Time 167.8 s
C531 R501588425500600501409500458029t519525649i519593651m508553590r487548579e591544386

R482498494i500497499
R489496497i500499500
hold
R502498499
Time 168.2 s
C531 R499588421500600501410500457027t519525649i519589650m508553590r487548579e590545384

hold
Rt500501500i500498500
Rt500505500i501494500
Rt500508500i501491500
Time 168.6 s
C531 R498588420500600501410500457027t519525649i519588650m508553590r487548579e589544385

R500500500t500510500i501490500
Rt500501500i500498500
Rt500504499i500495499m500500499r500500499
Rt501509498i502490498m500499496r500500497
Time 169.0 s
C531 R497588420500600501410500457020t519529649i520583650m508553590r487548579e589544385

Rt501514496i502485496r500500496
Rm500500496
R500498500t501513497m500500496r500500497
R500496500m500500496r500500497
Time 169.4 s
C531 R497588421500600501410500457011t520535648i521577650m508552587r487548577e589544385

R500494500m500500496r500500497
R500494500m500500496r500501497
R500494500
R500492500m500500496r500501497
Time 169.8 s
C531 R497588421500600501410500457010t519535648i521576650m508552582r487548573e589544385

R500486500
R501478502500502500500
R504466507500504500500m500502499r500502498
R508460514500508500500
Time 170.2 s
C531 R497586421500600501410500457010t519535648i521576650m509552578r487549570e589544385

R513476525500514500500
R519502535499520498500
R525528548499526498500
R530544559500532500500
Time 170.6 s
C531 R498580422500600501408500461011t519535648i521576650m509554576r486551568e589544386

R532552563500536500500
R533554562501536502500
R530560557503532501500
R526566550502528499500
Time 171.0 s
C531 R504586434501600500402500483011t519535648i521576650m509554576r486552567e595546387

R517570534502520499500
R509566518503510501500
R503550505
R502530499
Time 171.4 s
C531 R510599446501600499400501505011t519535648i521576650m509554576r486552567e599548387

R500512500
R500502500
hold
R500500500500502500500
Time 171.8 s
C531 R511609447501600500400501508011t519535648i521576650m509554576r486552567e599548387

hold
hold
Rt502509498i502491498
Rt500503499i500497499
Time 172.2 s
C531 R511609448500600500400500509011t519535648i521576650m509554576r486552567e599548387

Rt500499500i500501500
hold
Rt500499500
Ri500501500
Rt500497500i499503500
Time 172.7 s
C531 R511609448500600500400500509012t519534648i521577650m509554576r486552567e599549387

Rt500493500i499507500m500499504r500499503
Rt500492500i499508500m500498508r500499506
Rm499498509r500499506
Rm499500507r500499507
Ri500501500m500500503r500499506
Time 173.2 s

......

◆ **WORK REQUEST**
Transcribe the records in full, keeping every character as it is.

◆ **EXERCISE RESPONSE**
Time 167.8 s
C531 R501588425500600501409500458029t519525649i519593651m508553590r487548579e591544386

R482498494i500497499
R489496497i500499500
hold
R502498499
Time 168.2 s
C531 R499588421500600501410500457027t519525649i519589650m508553590r487548579e590545384

hold
Rt500501500i500498500
Rt500505500i501494500
Rt500508500i501491500
Time 168.6 s
C531 R498588420500600501410500457027t519525649i519588650m508553590r487548579e589544385

R500500500t500510500i501490500
Rt500501500i500498500
Rt500504499i500495499m500500499r500500499
Rt501509498i502490498m500499496r500500497
Time 169.0 s
C531 R497588420500600501410500457020t519529649i520583650m508553590r487548579e589544385

Rt501514496i502485496r500500496
Rm500500496
R500498500t501513497m500500496r500500497
R500496500m500500496r500500497
Time 169.4 s
C531 R497588421500600501410500457011t520535648i521577650m508552587r487548577e589544385

R500494500m500500496r500500497
R500494500m500500496r500501497
R500494500
R500492500m500500496r500501497
Time 169.8 s
C531 R497588421500600501410500457010t519535648i521576650m508552582r487548573e589544385

R500486500
R501478502500502500500
R504466507500504500500m500502499r500502498
R508460514500508500500
Time 170.2 s
C531 R497586421500600501410500457010t519535648i521576650m509552578r487549570e589544385

R513476525500514500500
R519502535499520498500
R525528548499526498500
R530544559500532500500
Time 170.6 s
C531 R498580422500600501408500461011t519535648i521576650m509554576r486551568e589544386

R532552563500536500500
R533554562501536502500
R530560557503532501500
R526566550502528499500
Time 171.0 s
C531 R504586434501600500402500483011t519535648i521576650m509554576r486552567e595546387

R517570534502520499500
R509566518503510501500
R503550505
R502530499
Time 171.4 s
C531 R510599446501600499400501505011t519535648i521576650m509554576r486552567e599548387

R500512500
R500502500
hold
R500500500500502500500
Time 171.8 s
C531 R511609447501600500400501508011t519535648i521576650m509554576r486552567e599548387

hold
hold
Rt502509498i502491498
Rt500503499i500497499
Time 172.2 s
C531 R511609448500600500400500509011t519535648i521576650m509554576r486552567e599548387

Rt500499500i500501500
hold
Rt500499500
Ri500501500
Rt500497500i499503500
Time 172.7 s
C531 R511609448500600500400500509012t519534648i521577650m509554576r486552567e599549387

Rt500493500i499507500m500499504r500499503
Rt500492500i499508500m500498508r500499506
Rm499498509r500499506
Rm499500507r500499507
Ri500501500m500500503r500499506
Time 173.2 s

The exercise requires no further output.